Crash Kid e quella Roma cresciuta col rap
Successe tra il 1979 e il 1980. Alle feste ballavamo Good Times degli Chic, e dopo un po’ di mesi, con lo stesso ritmo, cominciammo a ballare Rapper’s Delight degli Sugarhill Gang, che usava la stessa base. Fu così, con quel pezzo rap che fu il primo a scalare le classifiche americane, che l’hip hop entrò nella nostra cultura, nel quotidiano mio e di tanti altri ragazzetti.
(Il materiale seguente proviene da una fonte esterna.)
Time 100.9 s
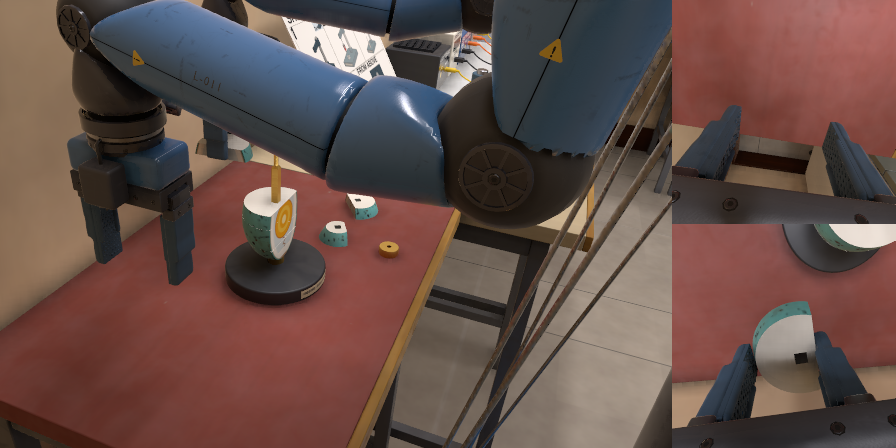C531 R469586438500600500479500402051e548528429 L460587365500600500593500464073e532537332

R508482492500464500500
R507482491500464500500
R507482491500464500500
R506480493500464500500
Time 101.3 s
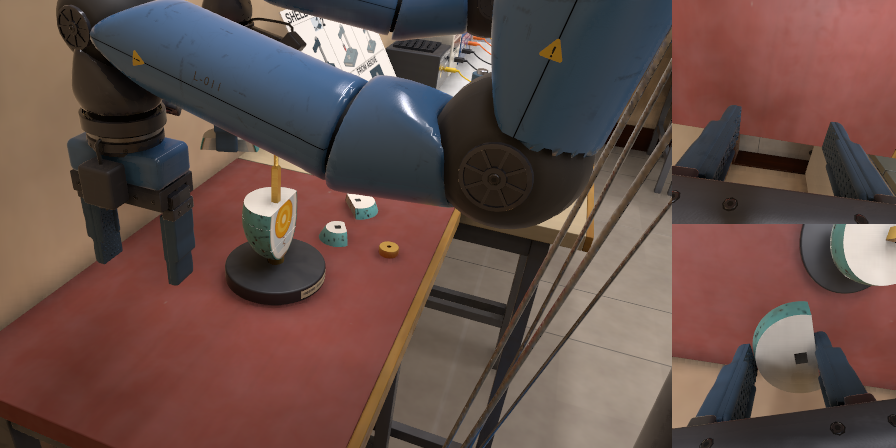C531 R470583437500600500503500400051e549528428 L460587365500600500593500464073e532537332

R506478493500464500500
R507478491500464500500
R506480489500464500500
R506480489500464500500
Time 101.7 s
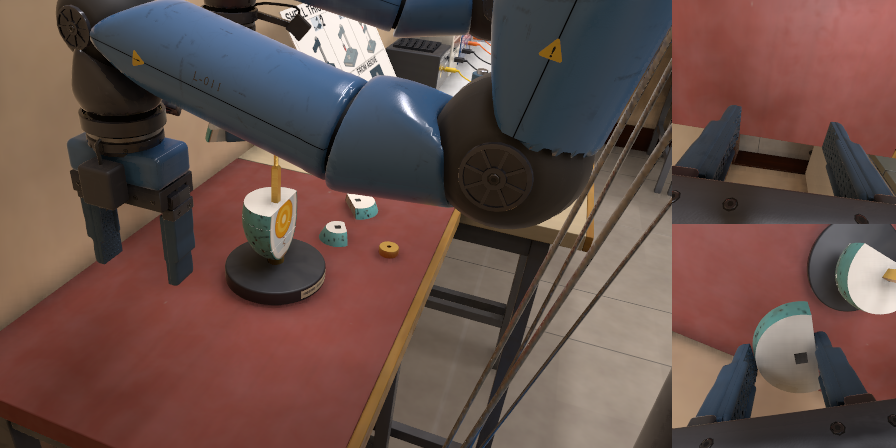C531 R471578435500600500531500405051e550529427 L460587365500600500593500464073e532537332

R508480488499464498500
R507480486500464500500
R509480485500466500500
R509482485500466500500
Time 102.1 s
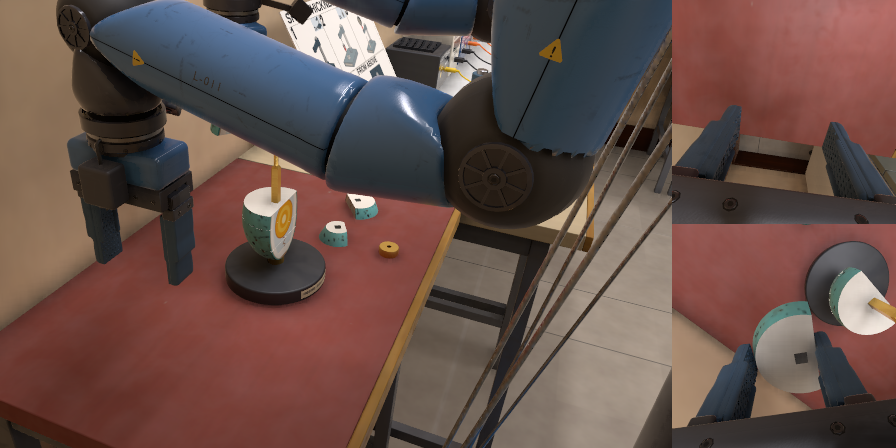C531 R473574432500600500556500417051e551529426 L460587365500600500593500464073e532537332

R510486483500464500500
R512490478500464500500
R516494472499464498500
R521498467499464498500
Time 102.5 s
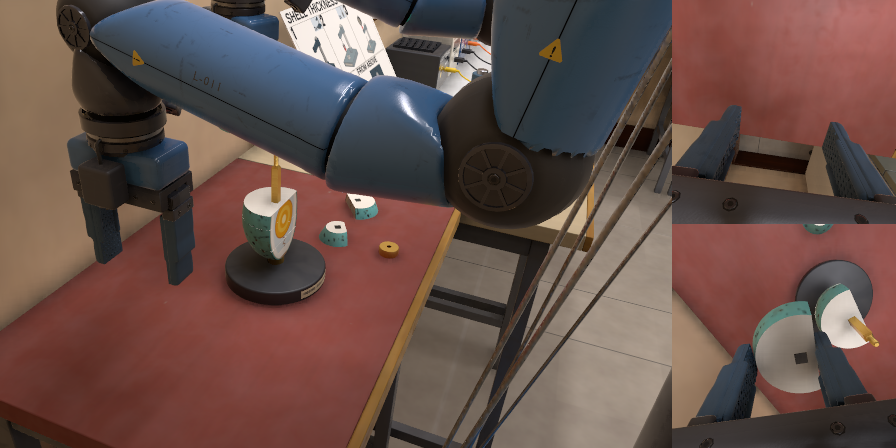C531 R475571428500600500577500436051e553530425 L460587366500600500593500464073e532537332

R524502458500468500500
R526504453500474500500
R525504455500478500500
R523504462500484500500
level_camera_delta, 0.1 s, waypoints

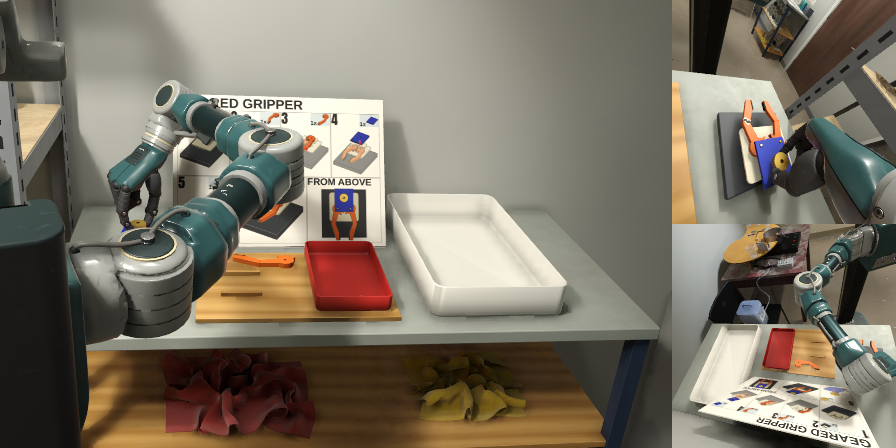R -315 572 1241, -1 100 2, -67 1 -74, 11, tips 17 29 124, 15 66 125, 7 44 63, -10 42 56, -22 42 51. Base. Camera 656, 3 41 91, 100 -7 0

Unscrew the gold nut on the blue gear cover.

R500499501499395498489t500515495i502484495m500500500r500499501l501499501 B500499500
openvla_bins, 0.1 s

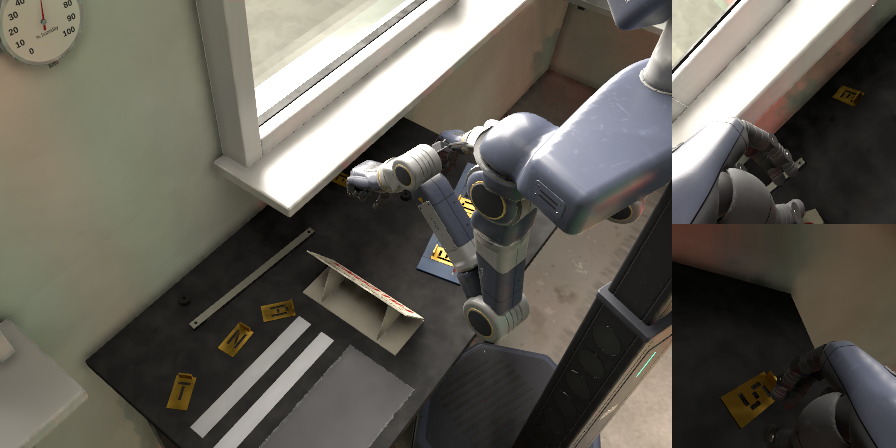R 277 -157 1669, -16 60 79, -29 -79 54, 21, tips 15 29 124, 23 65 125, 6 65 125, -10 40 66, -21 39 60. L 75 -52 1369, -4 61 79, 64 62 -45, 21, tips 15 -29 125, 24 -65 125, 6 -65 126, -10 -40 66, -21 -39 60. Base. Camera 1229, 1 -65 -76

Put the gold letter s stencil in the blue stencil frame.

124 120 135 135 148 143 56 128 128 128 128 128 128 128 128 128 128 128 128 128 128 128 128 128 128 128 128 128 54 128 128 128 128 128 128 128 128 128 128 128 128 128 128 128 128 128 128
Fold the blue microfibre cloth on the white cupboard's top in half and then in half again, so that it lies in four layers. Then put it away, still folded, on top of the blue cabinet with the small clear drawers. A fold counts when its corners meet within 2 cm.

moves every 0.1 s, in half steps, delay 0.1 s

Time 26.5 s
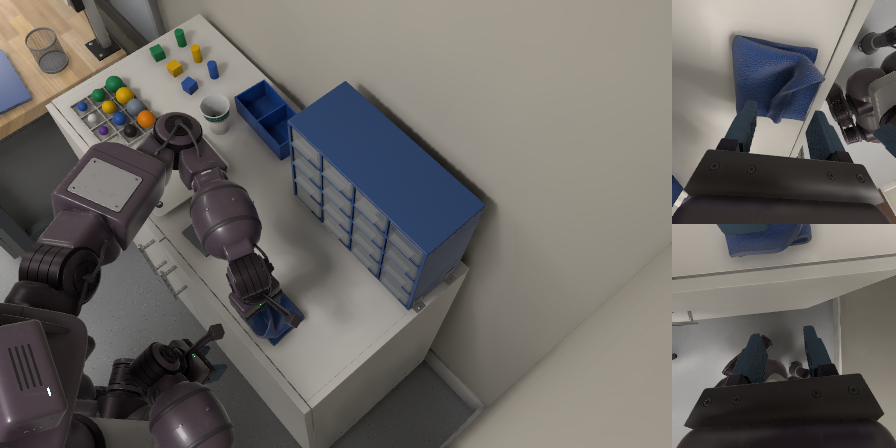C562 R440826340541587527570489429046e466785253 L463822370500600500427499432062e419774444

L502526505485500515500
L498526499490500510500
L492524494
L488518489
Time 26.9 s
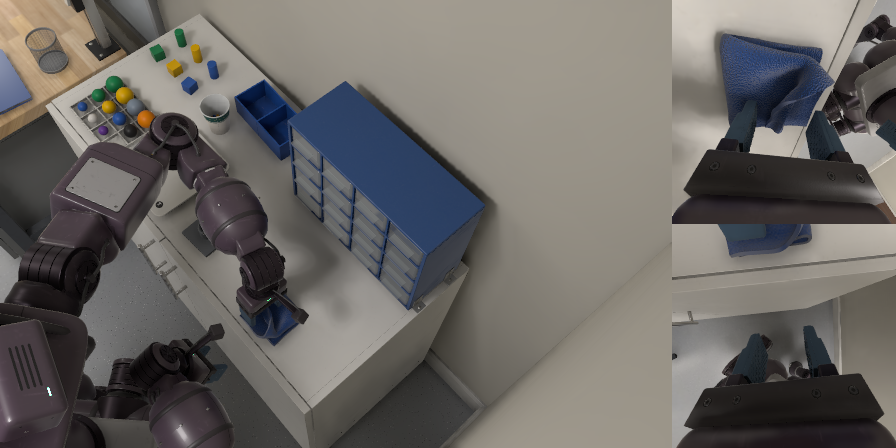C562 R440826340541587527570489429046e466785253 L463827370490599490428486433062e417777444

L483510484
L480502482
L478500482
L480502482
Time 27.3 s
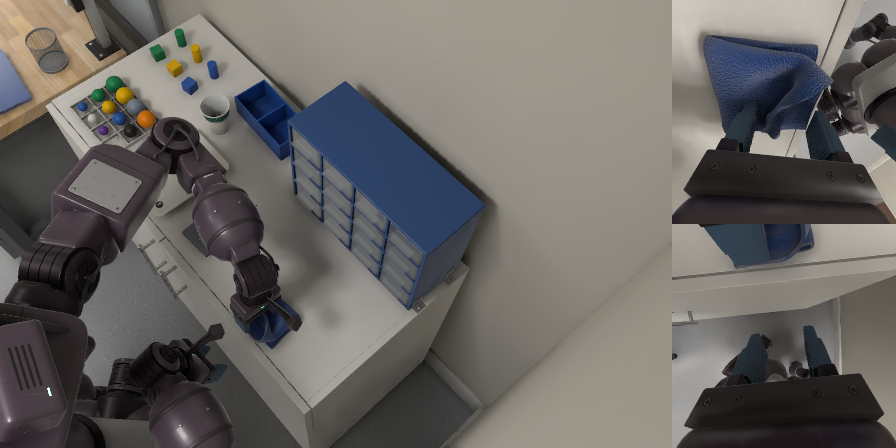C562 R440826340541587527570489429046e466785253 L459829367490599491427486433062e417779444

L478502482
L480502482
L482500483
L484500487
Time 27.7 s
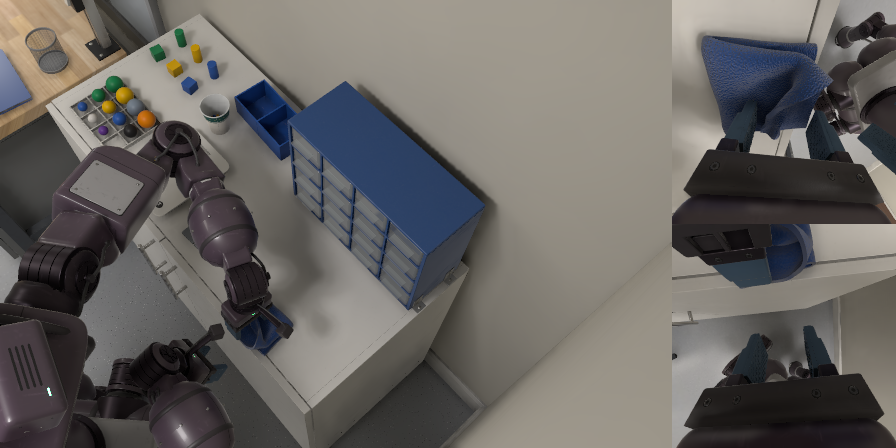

Crash Kid a quell’epoca aveva 9-10 anni, e quel soprannome ancora non glielo avevano affibbiato. Si chiamava Massimiliano Colonna, abitava al Portuense, come me era figlio di un lavoratore della Stefer (che a quell’epoca si chiamava già Acotral). Ma la passione per l’hip hop, in particolare per la break dance e i graffiti, lo avrebbe colto poco dopo.
Parlo di Massimiliano, detto Massimo, come se lo avessi conosciuto. No. Sono sicuro di averlo visto esibirsi per strada, impegnato a fare lo spin – la rotazione con il corpo a terra, tipica della break dance – di averlo incrociato a Ostia con amici, persone che conosco da una vita, come Ice One, di aver visto la sua tag, ma no, non l’ho mai conosciuto di persona, solo di nome.
Crash Kid è morto 22 anni fa, nel novembre 1997, ma è come se non fosse mai scomparso. Non per i suoi amici, che alcuni giorni fa lo hanno ricordato a Trastevere per la presentazione di un libro e di una mostra su di lui. Non per la scena hip hop romana e italiana, che sentono ancora la sua eredità.
Dicevamo Ice One, al secolo Sebastiano Ruocco, Seby per gli amici. È con lui, nella sua crew, che Massimo muove i primi passi, nei primi anni Ottanta. Ice One è più grande di cinque anni, un fratello maggiore. La madre di Seby è una critica d’arte, ed è anche grazie a lei che scopre una serie di artisti di avanguardia, graffitisti, già nel 1979, come Lee Quinones e Fab 5 Freddy. Poi c’è la musica. Me lo ricordo, al liceo, lui in sezione E, con la tuta Adidas, quasi una divisa d’ordinanza dei B-boy, i baffetti appena accennati. Poi diventerà dj, produttore, etc. C’è una schiera di artisti lunga così con cui Ice One ha collaborato.
Nei primissimi anni Ottanta il rap Usa smette di essere una roba per pochi, diventa popolare, non solo tra noi ragazzi di periferia, che ci immaginiamo in una specie di Bronx italico, con Roma come New York (eravamo ancora sotto l’effetto di “I guerriere della Notte”), ma anche tra il pubblico più vasto.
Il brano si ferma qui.